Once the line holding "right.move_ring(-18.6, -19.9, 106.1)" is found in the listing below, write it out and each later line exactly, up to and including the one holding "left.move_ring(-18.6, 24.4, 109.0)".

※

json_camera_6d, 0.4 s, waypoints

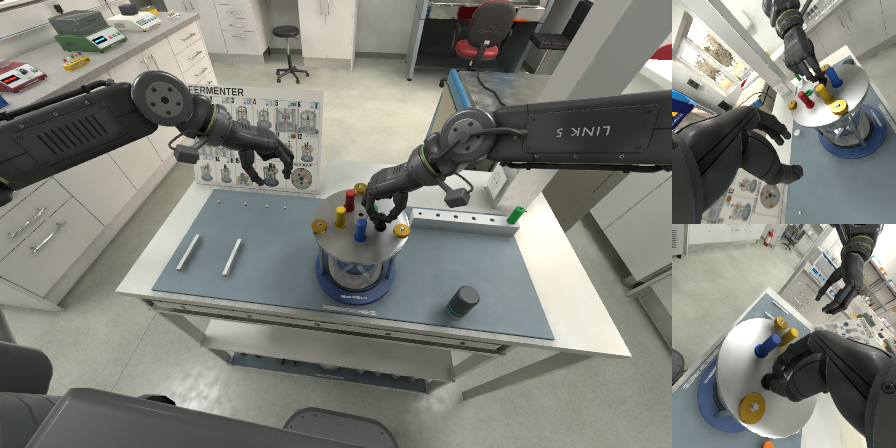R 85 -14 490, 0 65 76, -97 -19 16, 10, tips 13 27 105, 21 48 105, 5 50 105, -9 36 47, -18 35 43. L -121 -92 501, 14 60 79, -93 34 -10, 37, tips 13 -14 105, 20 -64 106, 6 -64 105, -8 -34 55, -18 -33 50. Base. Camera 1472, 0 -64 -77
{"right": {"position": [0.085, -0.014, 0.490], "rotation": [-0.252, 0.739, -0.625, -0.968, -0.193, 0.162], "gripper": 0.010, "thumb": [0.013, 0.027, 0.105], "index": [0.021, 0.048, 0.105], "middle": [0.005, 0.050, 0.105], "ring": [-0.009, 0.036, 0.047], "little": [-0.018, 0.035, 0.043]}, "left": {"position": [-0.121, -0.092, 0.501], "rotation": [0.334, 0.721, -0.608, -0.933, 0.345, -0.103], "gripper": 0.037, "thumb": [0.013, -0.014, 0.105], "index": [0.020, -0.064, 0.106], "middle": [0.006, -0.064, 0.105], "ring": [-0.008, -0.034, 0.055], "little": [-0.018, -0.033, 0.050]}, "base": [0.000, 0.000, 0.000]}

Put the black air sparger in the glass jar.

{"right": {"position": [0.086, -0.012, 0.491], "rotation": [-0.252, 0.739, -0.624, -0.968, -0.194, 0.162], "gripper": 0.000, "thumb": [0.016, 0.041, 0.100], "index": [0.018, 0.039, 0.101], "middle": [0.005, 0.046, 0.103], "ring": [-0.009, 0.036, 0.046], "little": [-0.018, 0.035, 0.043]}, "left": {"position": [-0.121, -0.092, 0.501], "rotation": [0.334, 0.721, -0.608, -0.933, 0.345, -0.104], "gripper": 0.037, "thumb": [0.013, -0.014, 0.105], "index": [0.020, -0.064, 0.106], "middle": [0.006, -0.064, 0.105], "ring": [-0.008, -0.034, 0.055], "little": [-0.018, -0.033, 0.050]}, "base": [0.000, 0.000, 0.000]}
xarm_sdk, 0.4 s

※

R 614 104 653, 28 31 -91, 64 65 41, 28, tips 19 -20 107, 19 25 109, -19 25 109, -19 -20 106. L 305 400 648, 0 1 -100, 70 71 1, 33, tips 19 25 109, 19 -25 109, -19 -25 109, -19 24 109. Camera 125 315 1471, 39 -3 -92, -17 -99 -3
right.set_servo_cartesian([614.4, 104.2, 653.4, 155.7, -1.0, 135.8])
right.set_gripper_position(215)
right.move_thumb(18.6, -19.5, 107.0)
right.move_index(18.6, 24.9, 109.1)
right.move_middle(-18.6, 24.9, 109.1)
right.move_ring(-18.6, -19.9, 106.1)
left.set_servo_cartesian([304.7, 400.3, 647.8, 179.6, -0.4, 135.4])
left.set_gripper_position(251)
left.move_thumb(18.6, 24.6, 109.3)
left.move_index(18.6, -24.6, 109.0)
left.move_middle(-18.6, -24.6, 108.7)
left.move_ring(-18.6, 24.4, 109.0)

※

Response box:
right.move_ring(-18.6, -19.9, 106.1)
left.set_servo_cartesian([304.7, 400.3, 647.8, 179.6, -0.4, 135.4])
left.set_gripper_position(251)
left.move_thumb(18.6, 24.6, 109.3)
left.move_index(18.6, -24.6, 109.0)
left.move_middle(-18.6, -24.6, 108.7)
left.move_ring(-18.6, 24.4, 109.0)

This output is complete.